An Apple TV will be competing with a lot of different things, and from my perspective it will have to be excellent at all of them to register more than a blip.
As a streaming box, the device has iTunes and Airplay support, so that's good. But compared to basically every device on the market, the current Apple TV lacks in apps and its interface isn't very good. For an Apple product? Damn. And compared to something like a Chromecast and Android, the Apple TV and iOS aren't sweethearts as much as they should be. So the new device needs to step it up, and stand out from the Amazon/Chromecast/Roku devices that everybody has.
As a gaming box? The device has to beat out a used Xbox 360. Looking online, that's going for $80 right now on Gamestop's website with 10 free games. Why wouldn't I buy that? If I were only interested in playing on my iPad I guess. I don't see the Apple TV changing that.

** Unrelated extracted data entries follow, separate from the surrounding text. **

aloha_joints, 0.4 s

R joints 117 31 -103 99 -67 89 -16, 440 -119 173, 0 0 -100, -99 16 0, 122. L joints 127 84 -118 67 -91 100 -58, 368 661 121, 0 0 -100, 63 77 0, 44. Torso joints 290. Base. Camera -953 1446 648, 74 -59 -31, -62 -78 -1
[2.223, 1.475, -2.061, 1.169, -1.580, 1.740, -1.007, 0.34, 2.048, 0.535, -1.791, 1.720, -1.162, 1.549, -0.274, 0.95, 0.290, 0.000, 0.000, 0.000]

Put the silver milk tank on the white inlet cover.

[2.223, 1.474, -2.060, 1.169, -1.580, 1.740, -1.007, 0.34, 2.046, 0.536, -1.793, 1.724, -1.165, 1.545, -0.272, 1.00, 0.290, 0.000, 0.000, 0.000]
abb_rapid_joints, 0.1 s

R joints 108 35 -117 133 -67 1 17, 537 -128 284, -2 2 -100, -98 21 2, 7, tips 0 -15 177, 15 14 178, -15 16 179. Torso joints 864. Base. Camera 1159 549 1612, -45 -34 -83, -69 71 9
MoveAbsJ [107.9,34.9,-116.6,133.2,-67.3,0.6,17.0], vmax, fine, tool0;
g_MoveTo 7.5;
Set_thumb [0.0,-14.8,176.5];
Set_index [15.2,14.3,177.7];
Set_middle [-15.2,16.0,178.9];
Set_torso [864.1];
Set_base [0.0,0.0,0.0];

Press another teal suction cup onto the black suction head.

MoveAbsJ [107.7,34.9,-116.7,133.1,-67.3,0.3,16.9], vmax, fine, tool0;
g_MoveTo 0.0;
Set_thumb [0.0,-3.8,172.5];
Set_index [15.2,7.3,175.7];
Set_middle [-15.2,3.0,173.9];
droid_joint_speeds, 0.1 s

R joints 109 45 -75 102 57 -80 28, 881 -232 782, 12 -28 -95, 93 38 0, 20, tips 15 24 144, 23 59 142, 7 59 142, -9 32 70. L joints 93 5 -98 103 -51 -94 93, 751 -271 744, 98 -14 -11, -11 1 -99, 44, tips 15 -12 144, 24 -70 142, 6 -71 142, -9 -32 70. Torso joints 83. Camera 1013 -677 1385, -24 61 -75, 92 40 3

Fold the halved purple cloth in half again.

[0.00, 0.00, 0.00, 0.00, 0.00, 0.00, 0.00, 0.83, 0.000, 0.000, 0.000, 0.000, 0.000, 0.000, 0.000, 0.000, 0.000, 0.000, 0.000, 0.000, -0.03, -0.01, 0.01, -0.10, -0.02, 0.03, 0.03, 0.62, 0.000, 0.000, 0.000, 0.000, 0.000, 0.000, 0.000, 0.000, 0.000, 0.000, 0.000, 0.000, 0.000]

Apple sites ignore facts occasionally (I read them, I'm well aware of this) and one of the facts they ignore is that console gaming isn't doing that poorly. Mobile gaming's nice and big, but console gaming isn't on its death bed. The PS4's been selling like crazy for $400 - and it's because of the library, something I don't think Apple developers can replicate.
EDIT:
Thinking about this some more, the obvious comparison is handheld gaming killed by mobile gaming. While that's generally true (or at least handhelds were affected), I think that speaks more to the lack of features handhelds had and how much the mobiles brought to the table.
For an Apple TV, a PS4 will do just about everything better, aside from play iTunes content. And unlike the Nintendo console, I don't see it being a secondary console purchase for most gamers. I don't think there will be many Apple TV exclusive games. Maybe easy access to games like DOTA 2 and Warframe could make the Apple TV an interesting competitor for the single-game-focused-yet-still-frugal hardcore, but I don't think the current mobile gaming developer scene will deliver Apple a slam dunk like the Apple blogs think.